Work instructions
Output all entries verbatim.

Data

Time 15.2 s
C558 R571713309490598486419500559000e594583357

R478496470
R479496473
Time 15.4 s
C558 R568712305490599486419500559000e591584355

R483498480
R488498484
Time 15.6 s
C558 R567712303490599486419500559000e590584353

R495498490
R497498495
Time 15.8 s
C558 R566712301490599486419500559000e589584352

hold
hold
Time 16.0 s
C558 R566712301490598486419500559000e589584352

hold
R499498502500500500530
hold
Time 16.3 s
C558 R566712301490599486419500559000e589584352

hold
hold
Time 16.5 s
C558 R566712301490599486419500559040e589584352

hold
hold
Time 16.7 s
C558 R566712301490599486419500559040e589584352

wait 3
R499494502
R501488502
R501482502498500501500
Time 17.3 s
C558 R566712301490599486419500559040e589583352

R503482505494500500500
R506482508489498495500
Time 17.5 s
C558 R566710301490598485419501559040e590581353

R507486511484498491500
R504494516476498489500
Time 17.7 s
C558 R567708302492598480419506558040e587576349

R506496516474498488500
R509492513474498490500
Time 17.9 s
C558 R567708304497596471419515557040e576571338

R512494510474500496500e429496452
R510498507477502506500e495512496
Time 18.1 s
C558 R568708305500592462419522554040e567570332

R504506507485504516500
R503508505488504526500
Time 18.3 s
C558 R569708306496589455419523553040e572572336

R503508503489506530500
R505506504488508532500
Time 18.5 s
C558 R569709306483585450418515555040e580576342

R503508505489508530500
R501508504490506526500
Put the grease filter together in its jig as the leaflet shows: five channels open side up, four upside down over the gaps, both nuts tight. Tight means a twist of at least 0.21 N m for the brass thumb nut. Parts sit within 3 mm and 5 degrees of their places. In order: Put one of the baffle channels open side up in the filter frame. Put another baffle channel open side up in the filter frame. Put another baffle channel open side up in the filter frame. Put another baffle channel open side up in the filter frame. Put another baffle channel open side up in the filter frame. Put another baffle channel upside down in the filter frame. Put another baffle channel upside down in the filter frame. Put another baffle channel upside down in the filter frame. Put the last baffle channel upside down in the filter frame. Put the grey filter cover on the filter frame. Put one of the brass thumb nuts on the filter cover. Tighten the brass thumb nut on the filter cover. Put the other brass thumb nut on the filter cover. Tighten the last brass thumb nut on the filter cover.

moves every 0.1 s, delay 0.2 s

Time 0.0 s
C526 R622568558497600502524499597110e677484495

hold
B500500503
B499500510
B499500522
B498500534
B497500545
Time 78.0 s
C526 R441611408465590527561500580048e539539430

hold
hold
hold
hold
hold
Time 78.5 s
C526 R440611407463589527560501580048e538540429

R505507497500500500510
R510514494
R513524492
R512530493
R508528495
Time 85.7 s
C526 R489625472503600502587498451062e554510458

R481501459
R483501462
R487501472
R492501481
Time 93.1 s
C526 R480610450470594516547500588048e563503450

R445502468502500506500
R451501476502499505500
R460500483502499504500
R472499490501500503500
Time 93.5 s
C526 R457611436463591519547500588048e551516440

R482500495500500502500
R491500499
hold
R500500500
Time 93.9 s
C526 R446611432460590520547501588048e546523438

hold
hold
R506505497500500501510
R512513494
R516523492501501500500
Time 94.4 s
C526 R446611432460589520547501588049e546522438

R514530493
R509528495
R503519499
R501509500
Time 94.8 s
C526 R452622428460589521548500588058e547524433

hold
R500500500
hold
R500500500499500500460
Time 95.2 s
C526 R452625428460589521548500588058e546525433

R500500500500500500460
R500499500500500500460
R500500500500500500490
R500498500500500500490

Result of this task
Time 15.2 s
C558 R571713309490598486419500559000e594583357

R478496470
R479496473
Time 15.4 s
C558 R568712305490599486419500559000e591584355

R483498480
R488498484
Time 15.6 s
C558 R567712303490599486419500559000e590584353

R495498490
R497498495
Time 15.8 s
C558 R566712301490599486419500559000e589584352

hold
hold
Time 16.0 s
C558 R566712301490598486419500559000e589584352

hold
R499498502500500500530
hold
Time 16.3 s
C558 R566712301490599486419500559000e589584352

hold
hold
Time 16.5 s
C558 R566712301490599486419500559040e589584352

hold
hold
Time 16.7 s
C558 R566712301490599486419500559040e589584352

wait 3
R499494502
R501488502
R501482502498500501500
Time 17.3 s
C558 R566712301490599486419500559040e589583352

R503482505494500500500
R506482508489498495500
Time 17.5 s
C558 R566710301490598485419501559040e590581353

R507486511484498491500
R504494516476498489500
Time 17.7 s
C558 R567708302492598480419506558040e587576349

R506496516474498488500
R509492513474498490500
Time 17.9 s
C558 R567708304497596471419515557040e576571338

R512494510474500496500e429496452
R510498507477502506500e495512496
Time 18.1 s
C558 R568708305500592462419522554040e567570332

R504506507485504516500
R503508505488504526500
Time 18.3 s
C558 R569708306496589455419523553040e572572336

R503508503489506530500
R505506504488508532500
Time 18.5 s
C558 R569709306483585450418515555040e580576342

R503508505489508530500
R501508504490506526500
Put the grease filter together in its jig as the leaflet shows: five channels open side up, four upside down over the gaps, both nuts tight. Tight means a twist of at least 0.21 N m for the brass thumb nut. Parts sit within 3 mm and 5 degrees of their places. In order: Put one of the baffle channels open side up in the filter frame. Put another baffle channel open side up in the filter frame. Put another baffle channel open side up in the filter frame. Put another baffle channel open side up in the filter frame. Put another baffle channel open side up in the filter frame. Put another baffle channel upside down in the filter frame. Put another baffle channel upside down in the filter frame. Put another baffle channel upside down in the filter frame. Put the last baffle channel upside down in the filter frame. Put the grey filter cover on the filter frame. Put one of the brass thumb nuts on the filter cover. Tighten the brass thumb nut on the filter cover. Put the other brass thumb nut on the filter cover. Tighten the last brass thumb nut on the filter cover.

moves every 0.1 s, delay 0.2 s

Time 0.0 s
C526 R622568558497600502524499597110e677484495

hold
B500500503
B499500510
B499500522
B498500534
B497500545
Time 78.0 s
C526 R441611408465590527561500580048e539539430

hold
hold
hold
hold
hold
Time 78.5 s
C526 R440611407463589527560501580048e538540429

R505507497500500500510
R510514494
R513524492
R512530493
R508528495
Time 85.7 s
C526 R489625472503600502587498451062e554510458

R481501459
R483501462
R487501472
R492501481
Time 93.1 s
C526 R480610450470594516547500588048e563503450

R445502468502500506500
R451501476502499505500
R460500483502499504500
R472499490501500503500
Time 93.5 s
C526 R457611436463591519547500588048e551516440

R482500495500500502500
R491500499
hold
R500500500
Time 93.9 s
C526 R446611432460590520547501588048e546523438

hold
hold
R506505497500500501510
R512513494
R516523492501501500500
Time 94.4 s
C526 R446611432460589520547501588049e546522438

R514530493
R509528495
R503519499
R501509500
Time 94.8 s
C526 R452622428460589521548500588058e547524433

hold
R500500500
hold
R500500500499500500460
Time 95.2 s
C526 R452625428460589521548500588058e546525433

R500500500500500500460
R500499500500500500460
R500500500500500500490
R500498500500500500490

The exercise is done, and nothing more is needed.